In short, we at EFF wanted platform providers to be free to create humane digital spaces without necessarily acquiring legal liability for everything their users said and did, and with no legal compulsion to invade users’ privacy. We argued from the very beginning, about the need for service providers to be just, to support human rights even when they didn’t have to and to provide space and platforms for open creativity. The rules we worked to put into place later gave full bloom to the World Wide Web, to new communities on platforms like Facebook and Twitter and to collaborative collective enterprises like Wikipedia and open-source software.
In pure economic terms, Section 230 (together, it must be said, with the Digital Millennium Act’s notice-and-takedown provisions regarding copyrighted works) has been a success—the leading internet companies (among Western democracies at least) have been American. Section 230, with its bright-line rules barring internet services’ legal liability for content originated by a service’s users (rather than the services themselves) brought the Cubby model into the 21st century. Services could “curate” user content if they wanted to (just as a bookstore has a First Amendment-grounded right to choose which books it carries and sells), but wouldn’t be liable either for content they overlooked or for content they had (mis)judged to be lawful. In the digital world, Section 230 gave the platforms something like common-carriage legal protections but also autonomy to shape the character of their online “spaces.”
Because some platforms have been hugely successful, and because market shakeouts have left some players like Facebook and Google dominant (at least for now), other players have sought to roll back Section 230. Most recently the ostensible focus has been on sex trafficking (and commercial sexual services generally), which some critics believe has been made worse by online platforms like Backpage.com—even though Backpage almost certainly isn’t protected by Section 230 given the service’s role in originating sex-service content. But, really, the concern about internet sex-trafficking is being used as a stalking horse for players who are looking for opportunities either to sue the platforms and win big bucks or to impose stronger censorship obligations on the platforms for a variety of reasons—not the least of which is today’s moral panics about social media and big tech, which I’ve written about here and here.

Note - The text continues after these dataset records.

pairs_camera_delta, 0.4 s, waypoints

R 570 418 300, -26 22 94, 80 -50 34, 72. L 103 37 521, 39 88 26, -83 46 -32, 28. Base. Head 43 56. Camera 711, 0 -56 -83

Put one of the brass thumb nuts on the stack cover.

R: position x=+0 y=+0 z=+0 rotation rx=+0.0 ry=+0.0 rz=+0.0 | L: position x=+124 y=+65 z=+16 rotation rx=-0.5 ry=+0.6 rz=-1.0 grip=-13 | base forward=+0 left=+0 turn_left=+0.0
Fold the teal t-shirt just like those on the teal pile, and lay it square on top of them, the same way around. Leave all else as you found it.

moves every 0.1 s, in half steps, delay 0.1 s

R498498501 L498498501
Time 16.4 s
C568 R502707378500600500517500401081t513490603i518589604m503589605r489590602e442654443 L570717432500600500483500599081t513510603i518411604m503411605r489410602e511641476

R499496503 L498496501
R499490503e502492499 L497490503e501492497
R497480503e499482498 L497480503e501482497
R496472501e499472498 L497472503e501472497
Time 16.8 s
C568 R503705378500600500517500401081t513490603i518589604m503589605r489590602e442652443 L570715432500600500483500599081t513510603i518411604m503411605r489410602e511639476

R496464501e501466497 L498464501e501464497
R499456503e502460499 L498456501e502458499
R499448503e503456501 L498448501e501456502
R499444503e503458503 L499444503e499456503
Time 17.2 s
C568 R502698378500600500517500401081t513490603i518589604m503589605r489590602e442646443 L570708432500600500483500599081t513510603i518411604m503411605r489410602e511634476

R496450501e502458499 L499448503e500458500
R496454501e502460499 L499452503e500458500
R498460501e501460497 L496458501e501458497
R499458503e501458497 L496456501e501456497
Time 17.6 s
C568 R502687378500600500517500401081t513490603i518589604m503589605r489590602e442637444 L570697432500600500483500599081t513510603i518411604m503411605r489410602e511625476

This isn’t to say we should never revisit Section 230 and consider whether its protections need to be refined. Maybe they do. But given that there is a larger moral panic going on about social media (e.g. Russian-sponsored trolls using Facebook to push for Brexit or Donald Trump’s election), we shouldn’t rush to judgment about amending or repealing Section 230. Most ordinary internet users love Google and Facebook (even when they’re sometimes irritated by what they find on these and other platforms). We ought not to hurriedly undermine the legal protections that allowed these American success stories to flourish. Even if today’s internet giants can survive the loss of Section 230 and absorb the costs of censorship compliance, new market entrants likely can’t. Which means that hobbling 230 will stifle the competition that got us to today’s rich internet in the first place.